Optimal byte partitioning for Parachute string fingerprints

Construct an optimal partition of the byte space [0, 255] into k clusters for the BytePartitioning objective—given a list of UTF-8–encoded strings used by Parachute’s string-fingerprint scheme—so that the resulting pbw-bit fingerprints (which set cluster-bits for bytes present in each string) have the minimal number of ones, thereby minimizing false positives when translating SQL LIKE predicates.

Background

Parachute supports high-cardinality string columns by encoding each string into a compact pbw-bit fingerprint: the UTF-8 byte space [0, 255] is partitioned into k clusters (where k = pbw), and a bit is set for every cluster that contains a byte appearing in the string. This enables translating SQL LIKE patterns into subset checks on these fingerprints while avoiding false negatives.

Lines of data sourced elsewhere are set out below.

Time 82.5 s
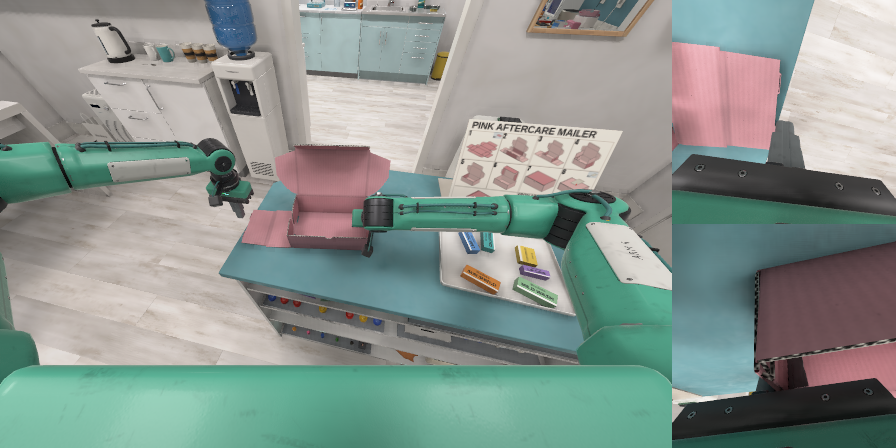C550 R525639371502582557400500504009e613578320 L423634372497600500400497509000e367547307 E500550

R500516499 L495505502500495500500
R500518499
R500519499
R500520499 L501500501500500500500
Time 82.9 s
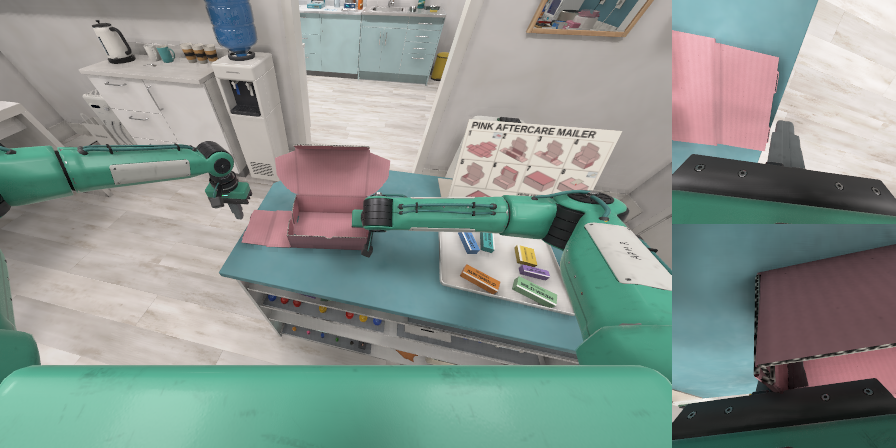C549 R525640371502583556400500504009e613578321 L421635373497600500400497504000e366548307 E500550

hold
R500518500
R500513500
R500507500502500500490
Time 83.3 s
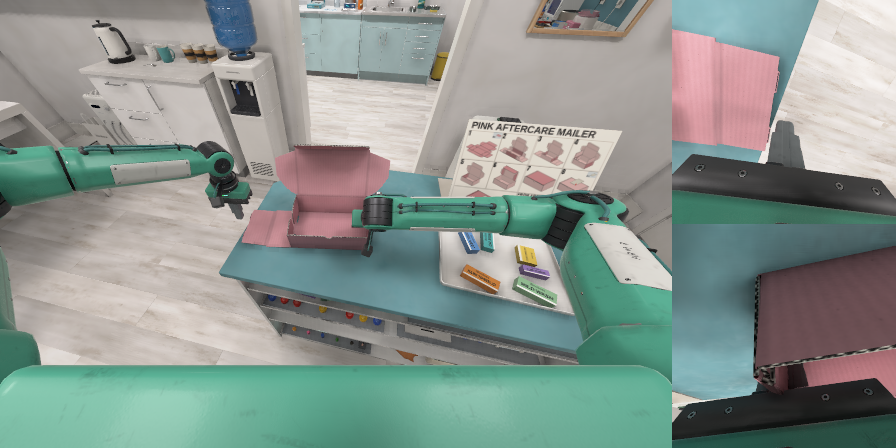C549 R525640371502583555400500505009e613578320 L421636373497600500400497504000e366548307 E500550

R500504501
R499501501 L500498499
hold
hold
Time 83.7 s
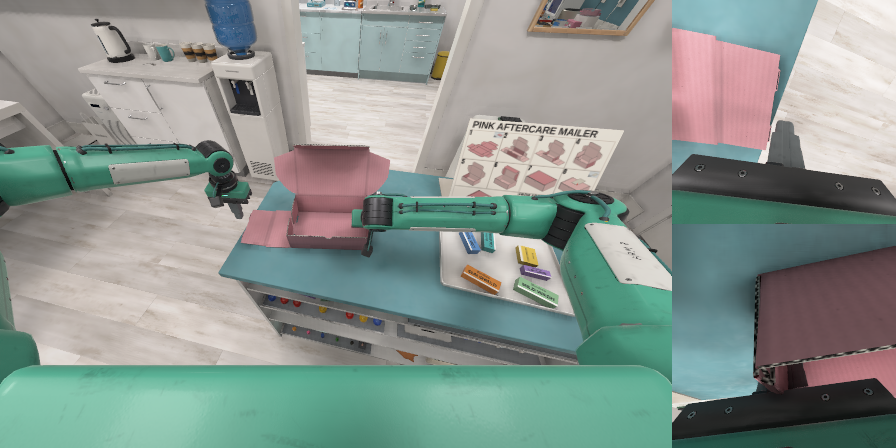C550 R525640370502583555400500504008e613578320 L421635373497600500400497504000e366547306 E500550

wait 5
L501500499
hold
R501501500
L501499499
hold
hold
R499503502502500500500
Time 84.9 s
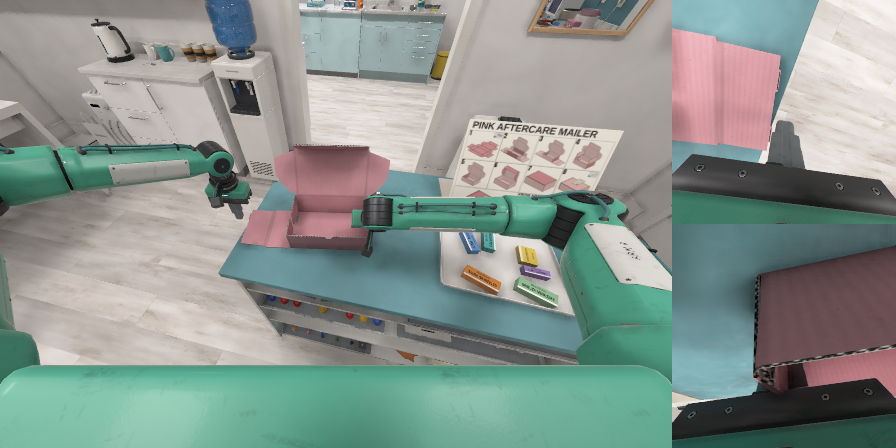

Selectivity depends on how the bytes are partitioned into clusters: if many bytes map to the same cluster, fingerprints gain more ones and lose pruning power. The authors formalize this as the BytePartitioning problem: given a corpus of strings and a cluster count k, partition [0, 255] into k clusters to minimize the number of ones in the fingerprints. They currently use a simple round-robin assignment and explicitly defer finding the optimal partitioning to future work.

References

Given a list of [0, 255]-valued strings and a parameter k, partition the byte space into k clusters such that the number of ones in the fingerprints is minimized. We leave it as future work to build these partitions optimally. Currently, we assume a uniform distribution over the bytes, i.e., we use a Round-Robin strategy to build the partitions.

Parachute: Single-Pass Bi-Directional Information Passing (2506.13670 - Stoian et al., 16 Jun 2025) in Section 3.2, Supporting String Columns (Byte Partitions), Definition (BytePartitioning)